This can be generalized to an algorithm:

  1. Initialize start and end indices to 0 and length - 1 (or 1 and length for 1-based index programming languages).
  2. Compare characters at the start and end indices. If they don't match, return false (fast exit).
  3. Increment start and decrement end.
  4. If the end index is less than or equal to start, return true. Otherwise, loop back to the step 2.

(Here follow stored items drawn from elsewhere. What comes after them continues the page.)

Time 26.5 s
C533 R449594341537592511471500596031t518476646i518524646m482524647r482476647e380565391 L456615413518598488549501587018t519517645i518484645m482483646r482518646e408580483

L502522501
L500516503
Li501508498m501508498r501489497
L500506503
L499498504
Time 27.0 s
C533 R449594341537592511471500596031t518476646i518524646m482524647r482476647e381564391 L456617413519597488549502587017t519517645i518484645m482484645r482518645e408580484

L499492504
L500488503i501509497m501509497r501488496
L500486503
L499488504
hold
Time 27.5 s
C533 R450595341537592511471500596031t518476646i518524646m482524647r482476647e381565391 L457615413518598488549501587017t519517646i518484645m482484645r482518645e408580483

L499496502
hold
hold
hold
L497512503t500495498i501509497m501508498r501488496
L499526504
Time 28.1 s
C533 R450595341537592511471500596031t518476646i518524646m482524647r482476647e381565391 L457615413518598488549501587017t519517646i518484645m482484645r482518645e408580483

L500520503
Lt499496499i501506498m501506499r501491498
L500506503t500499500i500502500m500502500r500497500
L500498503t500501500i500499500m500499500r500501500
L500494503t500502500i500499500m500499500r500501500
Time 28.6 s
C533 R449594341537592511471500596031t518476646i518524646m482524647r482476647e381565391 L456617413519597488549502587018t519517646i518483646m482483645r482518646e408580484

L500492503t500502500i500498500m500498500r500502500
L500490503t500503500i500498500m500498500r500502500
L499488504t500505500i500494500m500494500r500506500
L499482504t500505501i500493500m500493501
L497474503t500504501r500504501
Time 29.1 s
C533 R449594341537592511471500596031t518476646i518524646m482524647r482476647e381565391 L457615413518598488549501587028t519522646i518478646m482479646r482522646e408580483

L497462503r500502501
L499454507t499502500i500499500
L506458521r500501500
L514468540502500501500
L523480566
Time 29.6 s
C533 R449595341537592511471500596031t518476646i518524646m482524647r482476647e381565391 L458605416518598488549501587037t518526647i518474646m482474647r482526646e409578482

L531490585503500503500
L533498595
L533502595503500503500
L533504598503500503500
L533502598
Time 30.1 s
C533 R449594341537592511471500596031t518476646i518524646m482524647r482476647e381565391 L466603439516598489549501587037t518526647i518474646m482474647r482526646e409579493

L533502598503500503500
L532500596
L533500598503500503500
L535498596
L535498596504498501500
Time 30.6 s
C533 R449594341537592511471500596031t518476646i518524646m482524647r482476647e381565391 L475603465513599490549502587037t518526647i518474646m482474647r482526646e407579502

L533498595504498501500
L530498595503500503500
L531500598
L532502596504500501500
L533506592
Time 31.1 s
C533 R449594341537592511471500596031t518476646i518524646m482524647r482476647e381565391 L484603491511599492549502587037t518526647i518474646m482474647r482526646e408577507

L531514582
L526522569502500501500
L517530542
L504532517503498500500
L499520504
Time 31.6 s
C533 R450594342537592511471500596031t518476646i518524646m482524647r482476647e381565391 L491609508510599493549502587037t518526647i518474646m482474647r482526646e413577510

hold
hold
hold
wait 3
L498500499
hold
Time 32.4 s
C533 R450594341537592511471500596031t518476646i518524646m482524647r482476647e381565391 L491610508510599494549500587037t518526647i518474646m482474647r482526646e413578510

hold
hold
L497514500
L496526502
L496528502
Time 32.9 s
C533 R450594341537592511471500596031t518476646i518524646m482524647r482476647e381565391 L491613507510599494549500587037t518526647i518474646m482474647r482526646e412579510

We now know enough to author a simple method to do this:

function isPalindrome(stringToTest) {
    var start = 0, end = stringToTest.length - 1;
    for (/* already initialized */ ; start < end; start++, end--) {
        if (stringToTest[start] !== stringToTest[end])
            return false;
    }
    // got to the end with no mismatches, implies success
    return true;
}
class Utilities 
{
    public static bool IsPalindrome(string toTest) 
    {
        int start = 0, end = toTest.Length;
        for (/* already initialized */ ; start < end; start++, end--)
        {
            if (toTest[start] != toTest[end])
                return false;
        }
        // got to the end with no mismatches, implies success
        return true;
    }
}
bool isPalindrome(const wchar_t* toTest const) {
    auto len = wcslen(toTest);
    wchar_t* start = const_cast<wchar_t*>(toTest);
    wchar_t* end = start + len - 1;
    for (/* already initialized */ ; start < end; start++, end--) {
        if (*start != *end)
            return false;
    }
    return true;
}

This is a fairly optimal solution.

Interviewer: What about error cases? What kind of error cases exist, and how can you work around them?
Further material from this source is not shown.